I'm trying to parse the following XML:
<?xml version="1.0" encoding="UTF-8"?>
<docusign-cfg>
<tagConfig>
<tags>
<approve>approve</approve>
<checkbox>checkbox</checkbox>
<company>company</company>
<date>date</date>
<decline>decline</decline>
<email>email</email>
<emailAddress>emailAddress</emailAddress>
<envelopeID>envelopeID</envelopeID>
<firstName>firstName</firstName>
<lastName>lastName</lastName>
<number>number</number>
<ssn>ssn</ssn>
<zip>zip</zip>
<signHere>signHere</signHere>
<checkbox>checkbox</checkbox>
<initialHere>initialHere</initialHere>
<dateSigned>dateSigned</dateSigned>
<fullName>fullName</fullName>
</tags>
</tagConfig>
</docusign-cfg>
I want to read either the name or content of each tag in the <tags> tag. I can do so with the following code:
public String[] getAvailableTags() throws Exception
{
String path = "/docusign-cfg/tagConfig/tags";
XPathFactory f = XPathFactory.newInstance();
XPath x = f.newXPath();
Object result = null;
try
{
XPathExpression expr = x.compile(path);
result = expr.evaluate(doc, XPathConstants.NODE);
}
catch (XPathExpressionException e)
{
throw new Exception("An error ocurred while trying to retrieve the tags");
}
Node node = (Node) result;
NodeList childNodes = node.getChildNodes();
String[] tags = new String[childNodes.getLength()];
System.out.println(tags.length);
for(int i = 0; i < tags.length; i++)
{
String content = childNodes.item(i).getNodeName().trim().replaceAll("\\s", "");
if(childNodes.item(i).getNodeType() == Node.ELEMENT_NODE &&
childNodes.item(i).getNodeName() != null)
{
tags[i] = content;
}
}
return tags;
}
After some searching I found that parsing it this way causes it to read whitespace between nodes / tags causes those whitespaces to be read as children. In this case the whitespaces are considered children of <tags> .
My output:
37
null
approve
null
checkbox
null
company
null
date
null
decline
null
email
null
emailAddress
null
envelopeID
null
firstName
null
lastName
null
number
null
ssn
null
zip
null
signHere
null
checkbox
null
initialHere
null
dateSigned
null
fullName
null
37 is the number of nodes it found in <tags>
Everything below 37 is the content of the tag array.
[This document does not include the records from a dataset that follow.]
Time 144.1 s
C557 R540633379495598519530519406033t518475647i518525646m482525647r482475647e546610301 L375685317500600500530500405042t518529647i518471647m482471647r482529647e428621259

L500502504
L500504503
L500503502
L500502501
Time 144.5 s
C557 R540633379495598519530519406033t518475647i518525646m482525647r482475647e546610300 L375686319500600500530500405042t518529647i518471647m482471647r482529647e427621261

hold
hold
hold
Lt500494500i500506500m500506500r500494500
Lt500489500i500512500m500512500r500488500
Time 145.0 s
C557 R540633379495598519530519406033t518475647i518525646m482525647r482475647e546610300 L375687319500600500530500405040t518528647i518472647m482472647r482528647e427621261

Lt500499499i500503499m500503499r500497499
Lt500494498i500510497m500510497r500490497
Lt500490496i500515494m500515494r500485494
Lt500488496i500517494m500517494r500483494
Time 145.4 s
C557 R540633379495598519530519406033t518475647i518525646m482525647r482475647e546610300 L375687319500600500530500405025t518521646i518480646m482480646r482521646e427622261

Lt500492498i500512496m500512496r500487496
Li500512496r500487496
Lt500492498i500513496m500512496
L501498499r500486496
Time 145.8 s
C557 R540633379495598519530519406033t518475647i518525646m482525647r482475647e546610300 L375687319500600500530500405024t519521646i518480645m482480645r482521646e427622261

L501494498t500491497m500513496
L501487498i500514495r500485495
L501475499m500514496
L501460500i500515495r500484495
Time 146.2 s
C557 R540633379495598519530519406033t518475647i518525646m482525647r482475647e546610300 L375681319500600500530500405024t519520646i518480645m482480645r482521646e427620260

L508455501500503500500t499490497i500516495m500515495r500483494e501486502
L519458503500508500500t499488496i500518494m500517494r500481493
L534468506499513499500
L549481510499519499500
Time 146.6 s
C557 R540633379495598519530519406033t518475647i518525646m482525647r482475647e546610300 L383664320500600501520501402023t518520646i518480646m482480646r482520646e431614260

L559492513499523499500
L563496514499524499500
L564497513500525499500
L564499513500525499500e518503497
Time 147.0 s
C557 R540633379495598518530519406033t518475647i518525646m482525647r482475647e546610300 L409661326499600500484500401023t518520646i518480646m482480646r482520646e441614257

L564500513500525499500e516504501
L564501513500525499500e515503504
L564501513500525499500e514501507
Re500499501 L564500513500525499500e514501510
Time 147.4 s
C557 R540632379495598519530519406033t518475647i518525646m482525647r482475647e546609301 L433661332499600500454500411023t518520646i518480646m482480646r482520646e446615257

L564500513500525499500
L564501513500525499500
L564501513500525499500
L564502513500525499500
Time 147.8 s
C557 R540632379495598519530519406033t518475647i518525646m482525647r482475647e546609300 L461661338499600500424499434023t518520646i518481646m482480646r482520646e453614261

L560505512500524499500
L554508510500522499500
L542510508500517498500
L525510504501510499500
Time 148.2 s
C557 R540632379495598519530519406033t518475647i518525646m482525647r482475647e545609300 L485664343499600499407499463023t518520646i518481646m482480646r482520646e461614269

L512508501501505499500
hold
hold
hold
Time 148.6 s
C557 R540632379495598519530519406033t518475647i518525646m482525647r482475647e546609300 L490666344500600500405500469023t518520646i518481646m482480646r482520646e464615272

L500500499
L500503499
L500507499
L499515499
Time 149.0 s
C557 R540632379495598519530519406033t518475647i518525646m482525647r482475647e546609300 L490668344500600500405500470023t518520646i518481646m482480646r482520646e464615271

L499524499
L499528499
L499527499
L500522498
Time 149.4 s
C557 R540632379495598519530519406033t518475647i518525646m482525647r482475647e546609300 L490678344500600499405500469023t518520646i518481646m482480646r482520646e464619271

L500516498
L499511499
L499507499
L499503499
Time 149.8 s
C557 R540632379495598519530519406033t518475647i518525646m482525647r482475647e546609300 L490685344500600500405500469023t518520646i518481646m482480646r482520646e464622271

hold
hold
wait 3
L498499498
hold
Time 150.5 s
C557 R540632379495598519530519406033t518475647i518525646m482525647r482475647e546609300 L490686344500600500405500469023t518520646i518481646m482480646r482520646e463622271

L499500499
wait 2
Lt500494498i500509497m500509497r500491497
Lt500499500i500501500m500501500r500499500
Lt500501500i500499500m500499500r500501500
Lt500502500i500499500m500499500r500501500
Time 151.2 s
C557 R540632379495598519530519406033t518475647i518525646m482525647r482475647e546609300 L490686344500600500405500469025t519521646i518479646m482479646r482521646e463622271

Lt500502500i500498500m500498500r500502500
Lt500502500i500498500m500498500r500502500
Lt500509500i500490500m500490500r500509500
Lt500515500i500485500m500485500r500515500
How are these null elements being added to the tag array despite my checking for null?
I think that is because of the indexing of tag. The if check also skips an index. So even though value is not being inserted it will result in null. Use separate index for tag array
int j = 0;
for(int i = 0; i < tags.length; i++)
{
String content = childNodes.item(i).getNodeName().trim().replaceAll("\\s", "");
if(childNodes.item(i).getNodeType() == Node.ELEMENT_NODE &&
childNodes.item(i).getNodeName() != null)
{
tags[j++] = content;
}
}
Since you are omitting some of the child nodes, creating an array of entire child nodes length may result in wastage of memory. You can use a List instead. If you are particular about String array you can later convert this to an array as well.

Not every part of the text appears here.